S&P Global Ratings has agreed to pay $2.5 million to settle Securities and Exchange Commission charges that it violated conflict-of-interest rules by allowing its sales and marketing team to influencing its credit ratings.
According to the SEC’s cease-and-desist order, the ratings agency was hired by an issuer to rate a jumbo residential mortgage-backed security transaction in July 2017. The SEC said S&P provided preliminary feedback to the issuer indicating that certain tranches issued as part of the transaction met the firm’s minimum credit enhancement floor required to assign them “AAA” ratings. However, one month later, S&P’s analytical team told the issuer they had made a miscalculation and the tranches were actually 10 basis points below the minimum credit enhancement floor needed for “AAA” ratings.

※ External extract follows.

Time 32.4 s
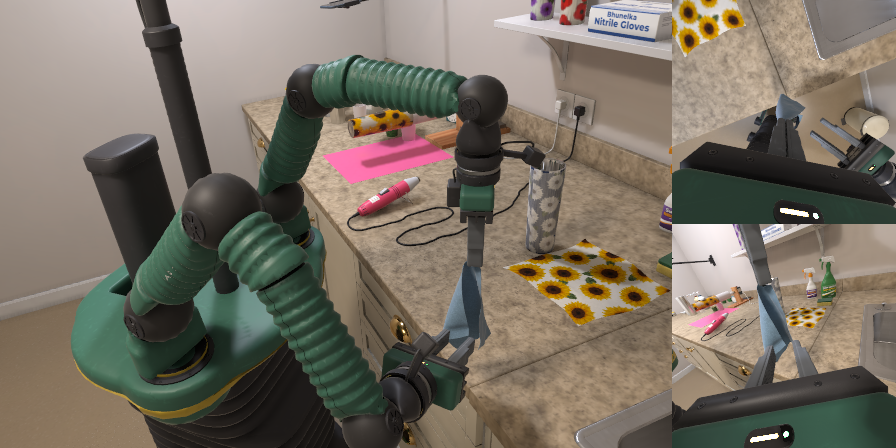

But “after further analysis and discussion,” the same S&P analytical team drew a different conclusion just a few days later and told the issuer the transaction actually did meet the minimum requirements. According to the order, the issuer was disappointed and frustrated with S&P and threatened to sue the agency because it had revised its ratings feedback during a key marketing period for the offering. The issuer allegedly told S&P commercial employees, who were responsible for managing the relationship with the issuer, that if the firm could not rate the super senior and senior support classes “AAA” and “AA,” respectively, that it would drop S&P from the transaction and permanently end its relationship with S&P’s RMBS team.
At that time, S&P had not rated a prime “jumbo” RMBS transaction in more than two years, according to the order, nor had it rated any transaction for this particular issuer in nearly three years. S&P employees viewed the engagement as “a very positive development” for the company and its RMBS rating business, said the order.

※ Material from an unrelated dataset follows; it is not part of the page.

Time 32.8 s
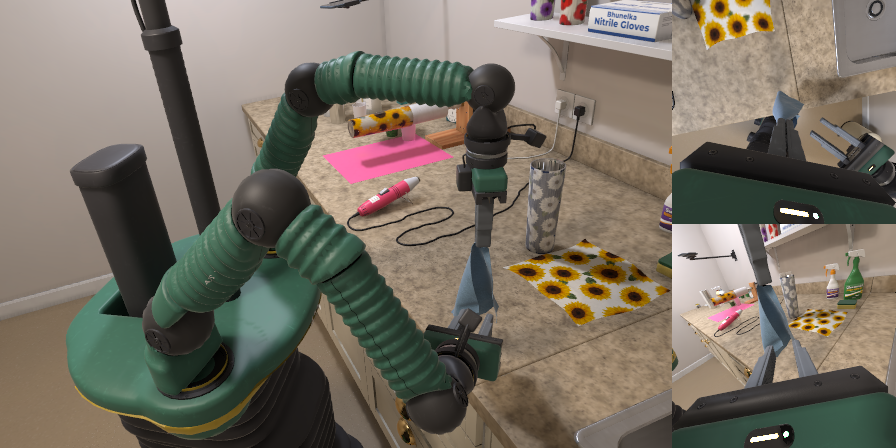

The SEC alleges that S&P commercial employees attempted to pressure the analytical team to rate the transaction consistent with the preliminary feedback, despite the fact that it “turned out to include a calculation error.” S&P commercial employees allegedly tried to persuade S&P’s analytical team to “find a way to rate the transaction consistent with the preliminary indications that S&P had provided to the issuer.”
The SEC said that, despite sending the communications through the compliance department as required by company policy, some emails sent by the S&P commercial employees to the analytical team contained statements reflecting sales and marketing considerations.
“As a result of the content, urgent nature, high volume and compressed timing of the communications, the S&P commercial employees became participants in the rating process during a time when they were influenced by sales and marketing considerations,” the order says.
According to the SEC, after S&P discovered the circumstances regarding the rating of the RMBS transaction, it self-reported the conduct to the regulator and cooperated with its investigation. The SEC said the firm also took remedial steps to improve its conflict-of-interest policies and procedures.
“Credit rating agencies play a systemically important role in the structured products markets,” Osman Nawaz, chief of the SEC’s Complex Financial Instruments Unit, said in a statement. “The federal securities laws require them to insulate their analytical functions from the influence of business considerations.”
Without admitting or denying the SEC’s findings, S&P agreed to the entry of a cease-and-desist order and a censure, in addition to the $2.5 million penalty.
S&P said in a statement that it “takes compliance with regulatory obligations very seriously and is committed to the integrity of its ratings process and high-quality independent credit ratings.”